Rather than attacking viruses directly, a second category of tactics for fighting viruses involves encouraging the body's immune system to attack them. Some antivirals of this sort do not focus on a specific pathogen, instead stimulating the immune system to attack a range of pathogens.

One of the best-known of this class of drugs are interferons, which inhibit viral synthesis in infected cells. One form of human interferon named "interferon alpha" is well-established as part of the standard treatment for hepatitis B and C, and other interferons are also being investigated as treatments for various diseases.

A more specific approach is to synthesize antibodies, protein molecules that can bind to a pathogen and mark it for attack by other elements of the immune system. Once researchers identify a particular target on the pathogen, they can synthesize quantities of identical "monoclonal" antibodies to link up that target. A monoclonal drug is now being sold to help fight respiratory syncytial virus in babies, and antibodies purified from infected individuals are also used as a treatment for hepatitis B.
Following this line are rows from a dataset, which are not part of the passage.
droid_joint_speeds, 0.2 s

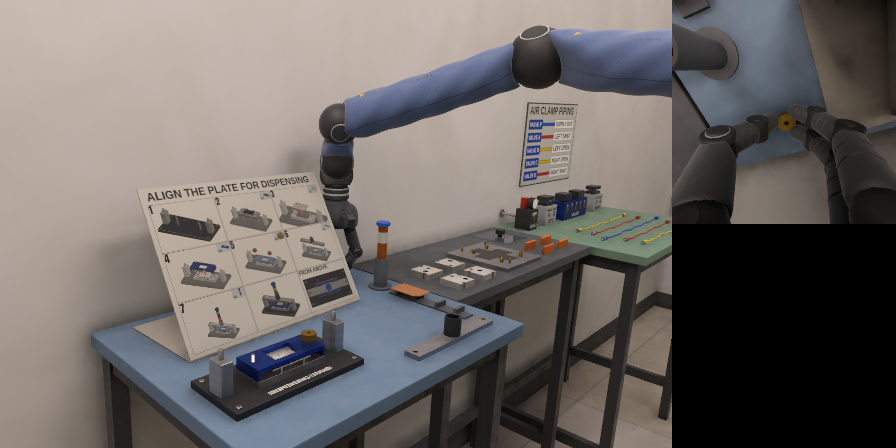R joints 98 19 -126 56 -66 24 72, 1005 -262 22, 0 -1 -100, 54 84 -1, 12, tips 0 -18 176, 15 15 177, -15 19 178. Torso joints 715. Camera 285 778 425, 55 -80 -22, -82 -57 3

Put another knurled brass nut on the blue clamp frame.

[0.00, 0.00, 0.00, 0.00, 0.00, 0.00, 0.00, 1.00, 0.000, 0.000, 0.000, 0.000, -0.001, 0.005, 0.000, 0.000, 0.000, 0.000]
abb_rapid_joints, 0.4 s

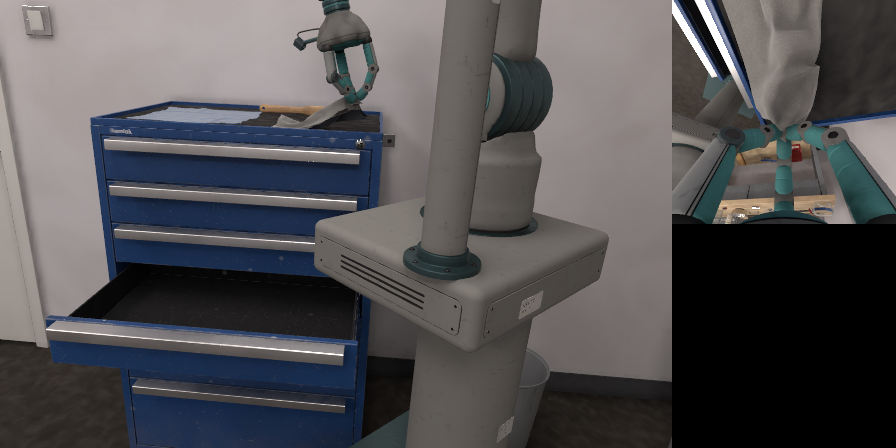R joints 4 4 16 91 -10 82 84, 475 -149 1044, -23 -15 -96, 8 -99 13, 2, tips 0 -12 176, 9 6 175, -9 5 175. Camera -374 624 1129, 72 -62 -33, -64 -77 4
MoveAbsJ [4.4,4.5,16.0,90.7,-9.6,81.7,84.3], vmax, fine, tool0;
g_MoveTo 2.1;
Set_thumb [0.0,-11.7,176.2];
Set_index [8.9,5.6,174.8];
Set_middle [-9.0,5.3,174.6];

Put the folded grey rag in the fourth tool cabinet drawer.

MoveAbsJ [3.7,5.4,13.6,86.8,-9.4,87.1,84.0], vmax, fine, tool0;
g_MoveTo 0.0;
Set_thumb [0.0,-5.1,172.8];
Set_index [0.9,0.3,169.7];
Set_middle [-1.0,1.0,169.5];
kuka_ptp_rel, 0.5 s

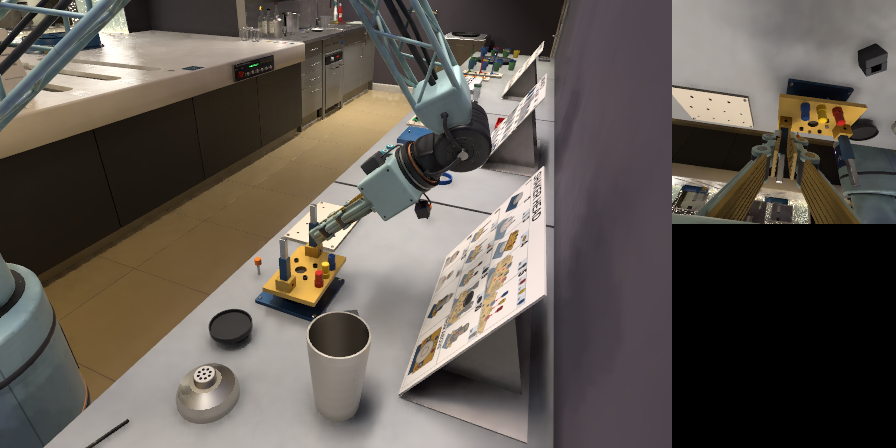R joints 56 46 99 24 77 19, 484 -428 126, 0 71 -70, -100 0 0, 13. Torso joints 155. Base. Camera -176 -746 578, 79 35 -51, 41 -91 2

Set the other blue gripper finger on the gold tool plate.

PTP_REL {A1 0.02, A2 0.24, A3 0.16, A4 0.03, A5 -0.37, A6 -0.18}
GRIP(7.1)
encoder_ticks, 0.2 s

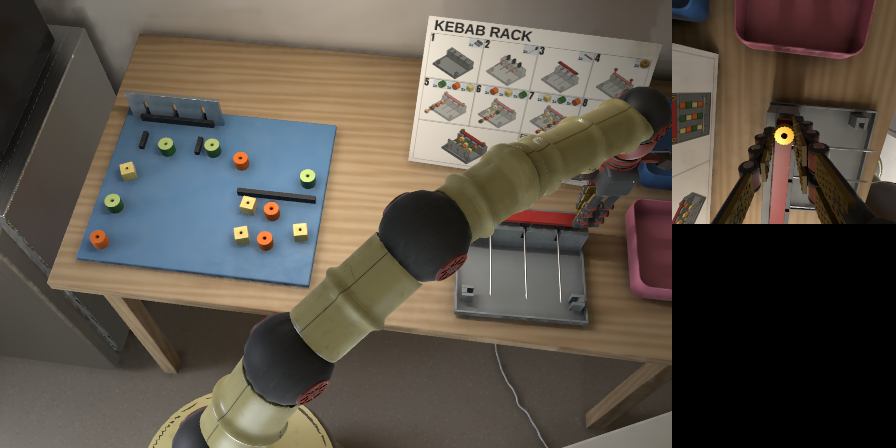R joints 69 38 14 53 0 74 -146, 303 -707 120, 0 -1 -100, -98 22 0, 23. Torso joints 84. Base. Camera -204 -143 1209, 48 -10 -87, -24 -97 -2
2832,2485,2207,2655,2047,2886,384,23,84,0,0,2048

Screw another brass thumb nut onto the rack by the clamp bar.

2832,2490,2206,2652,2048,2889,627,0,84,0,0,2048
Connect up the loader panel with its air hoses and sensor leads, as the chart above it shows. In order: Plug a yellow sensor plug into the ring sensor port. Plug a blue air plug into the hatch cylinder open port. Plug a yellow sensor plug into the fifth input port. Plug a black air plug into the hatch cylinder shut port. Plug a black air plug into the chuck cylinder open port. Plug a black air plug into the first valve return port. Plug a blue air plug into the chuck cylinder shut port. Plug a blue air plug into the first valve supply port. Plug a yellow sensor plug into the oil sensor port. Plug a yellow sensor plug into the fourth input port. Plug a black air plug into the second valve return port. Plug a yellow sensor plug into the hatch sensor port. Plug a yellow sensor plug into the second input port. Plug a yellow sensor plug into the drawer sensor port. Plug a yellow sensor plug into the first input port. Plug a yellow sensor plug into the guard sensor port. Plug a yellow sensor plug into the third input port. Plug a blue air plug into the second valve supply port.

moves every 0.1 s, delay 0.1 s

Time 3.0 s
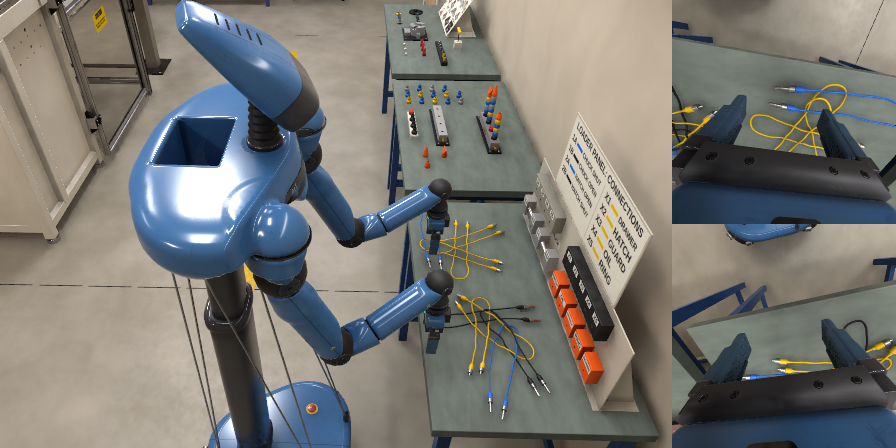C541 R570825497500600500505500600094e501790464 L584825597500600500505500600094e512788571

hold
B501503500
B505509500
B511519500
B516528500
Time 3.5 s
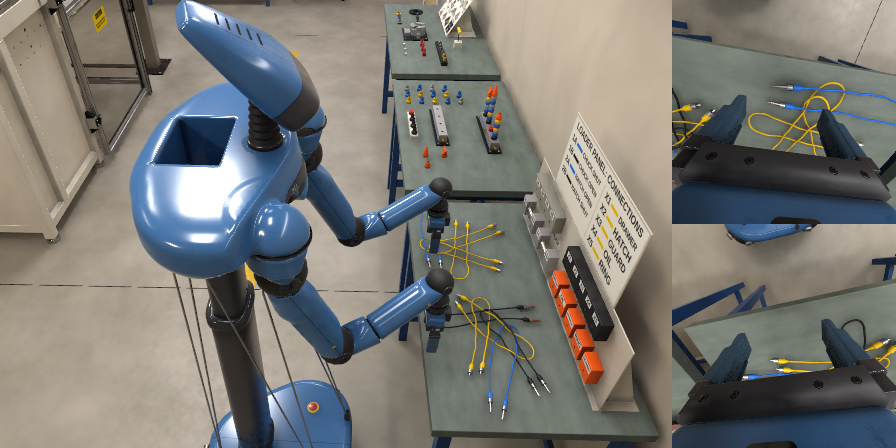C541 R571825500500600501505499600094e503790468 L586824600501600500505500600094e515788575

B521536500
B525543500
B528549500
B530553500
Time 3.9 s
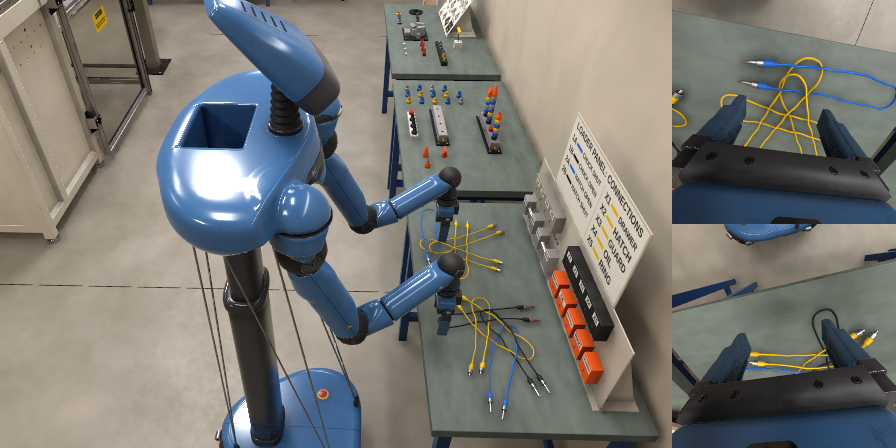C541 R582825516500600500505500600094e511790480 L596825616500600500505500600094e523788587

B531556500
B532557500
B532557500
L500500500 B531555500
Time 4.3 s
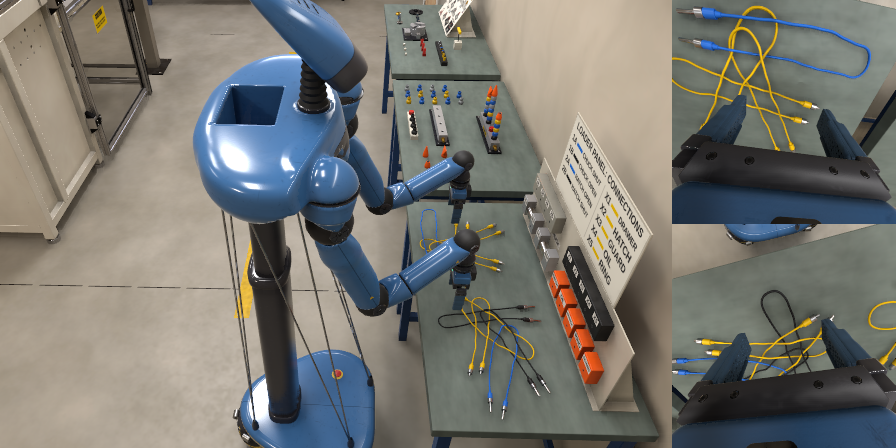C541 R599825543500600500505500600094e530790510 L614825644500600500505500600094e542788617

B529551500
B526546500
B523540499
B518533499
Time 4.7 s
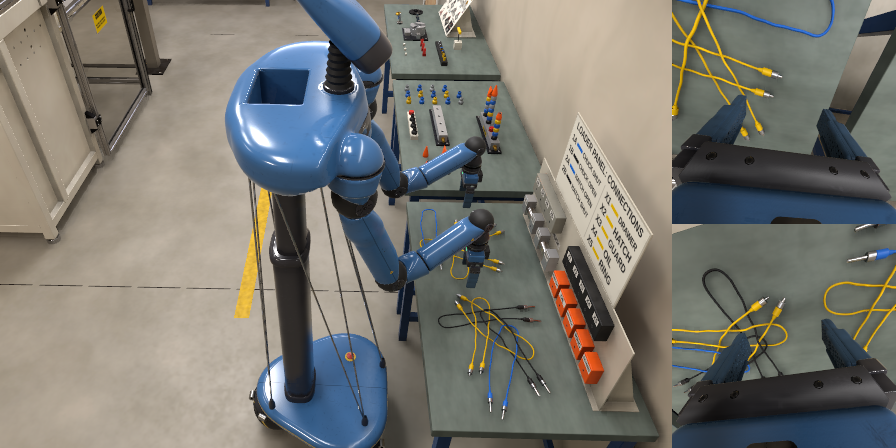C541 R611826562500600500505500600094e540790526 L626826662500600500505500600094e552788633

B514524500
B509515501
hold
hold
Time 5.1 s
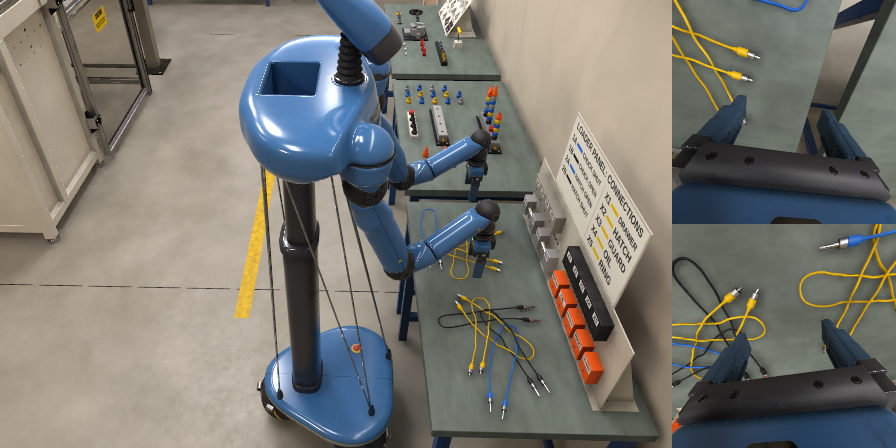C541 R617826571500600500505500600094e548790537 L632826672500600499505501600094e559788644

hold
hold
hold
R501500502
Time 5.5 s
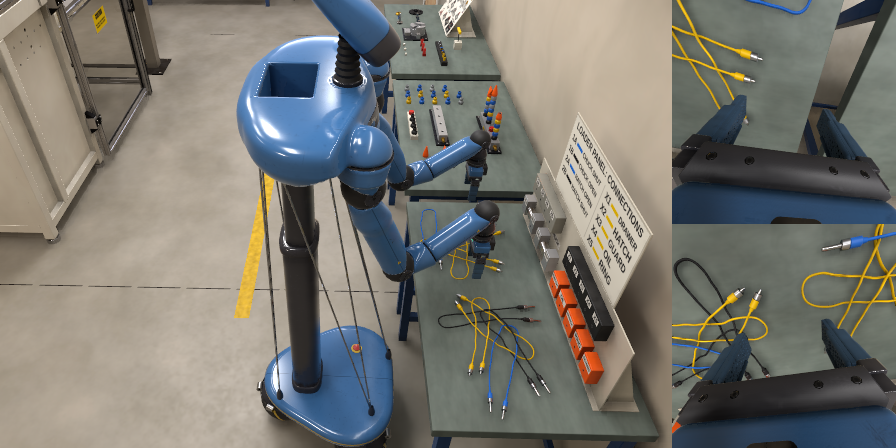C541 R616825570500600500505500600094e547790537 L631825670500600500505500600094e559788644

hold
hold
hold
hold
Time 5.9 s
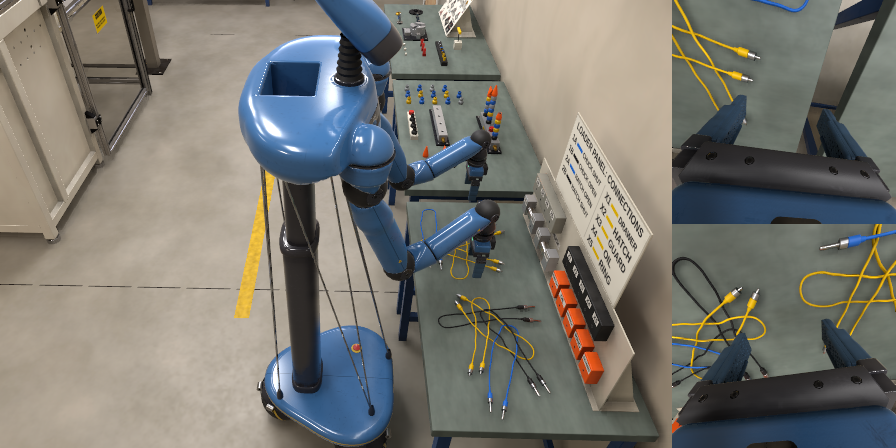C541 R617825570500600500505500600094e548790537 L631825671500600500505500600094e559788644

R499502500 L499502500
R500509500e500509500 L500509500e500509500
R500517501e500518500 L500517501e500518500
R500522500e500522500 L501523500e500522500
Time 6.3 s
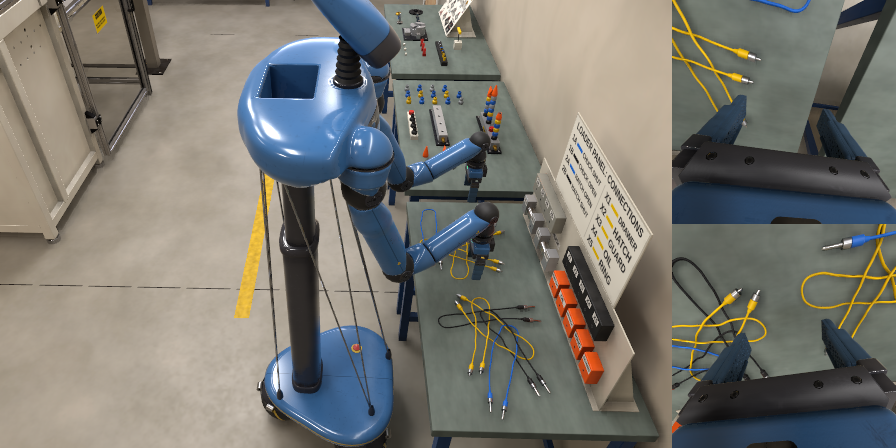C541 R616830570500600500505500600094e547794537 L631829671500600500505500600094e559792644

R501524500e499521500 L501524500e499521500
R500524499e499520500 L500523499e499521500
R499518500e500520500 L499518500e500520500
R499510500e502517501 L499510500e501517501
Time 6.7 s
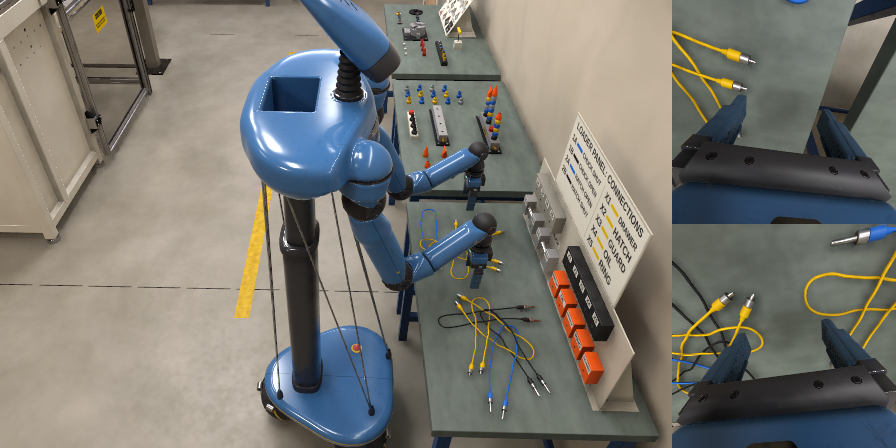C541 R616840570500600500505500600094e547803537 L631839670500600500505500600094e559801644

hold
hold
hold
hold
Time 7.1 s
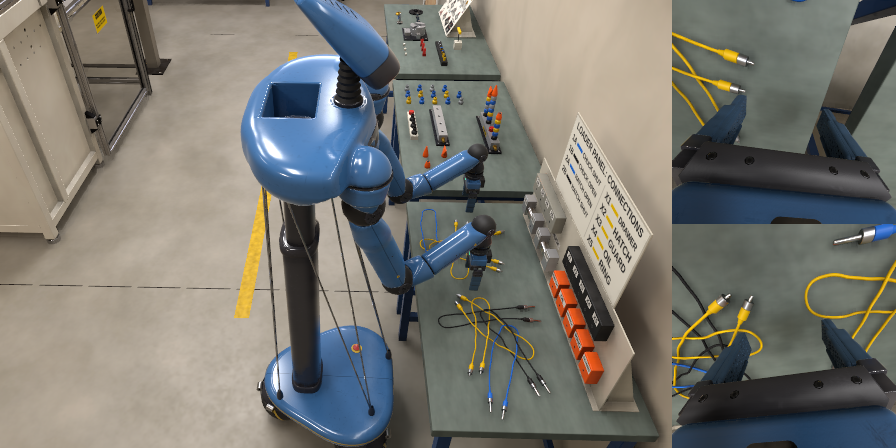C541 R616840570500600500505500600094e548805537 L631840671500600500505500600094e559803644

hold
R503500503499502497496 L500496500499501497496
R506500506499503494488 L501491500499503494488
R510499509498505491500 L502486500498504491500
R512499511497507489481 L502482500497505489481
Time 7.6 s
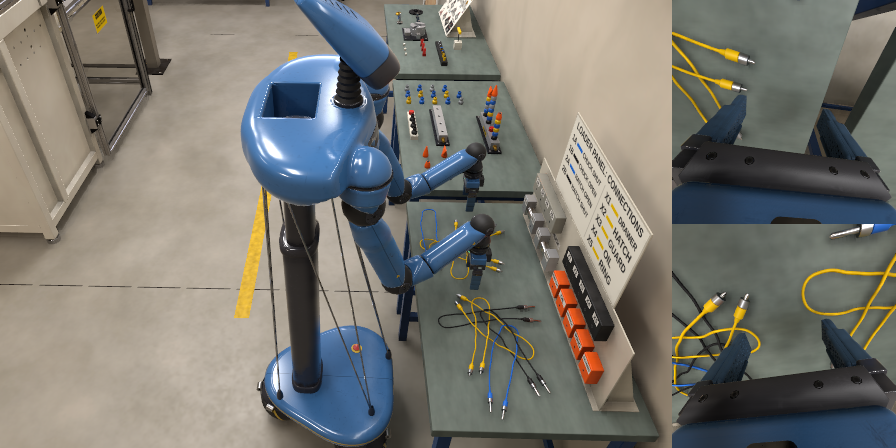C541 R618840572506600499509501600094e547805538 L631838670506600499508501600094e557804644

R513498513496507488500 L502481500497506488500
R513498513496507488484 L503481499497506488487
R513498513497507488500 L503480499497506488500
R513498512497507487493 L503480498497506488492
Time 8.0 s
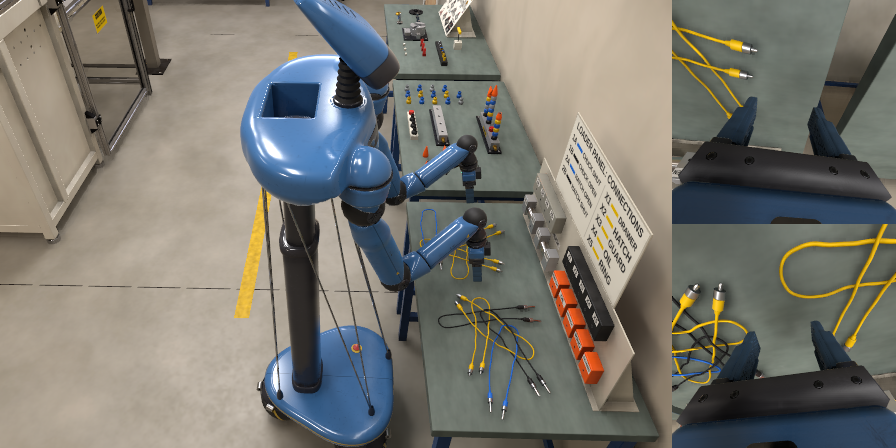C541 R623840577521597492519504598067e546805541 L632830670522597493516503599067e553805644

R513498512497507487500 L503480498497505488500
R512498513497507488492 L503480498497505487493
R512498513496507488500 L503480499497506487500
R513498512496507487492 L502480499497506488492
=== Classification of antivirals based on target ===
Classifying antivirals based on their target of action, the protein or process that they interact with, serves to create two broad categories of antivirals: direct-acting antivirals (DAAs) and host-targeting antivirals (HTAs).

==== Direct-acting antivirals ====
The term direct-acting antiviral (DAA) was first coined to describe anti-hepatitis C drugs that directly targeted viral processes. Prior antiviral regimens were designed to supplement the immune system's ability to fight infection as a whole. In comparison, DAAs directly disrupt hepatitis C virus entry and replication processes by interfering with viral proteins.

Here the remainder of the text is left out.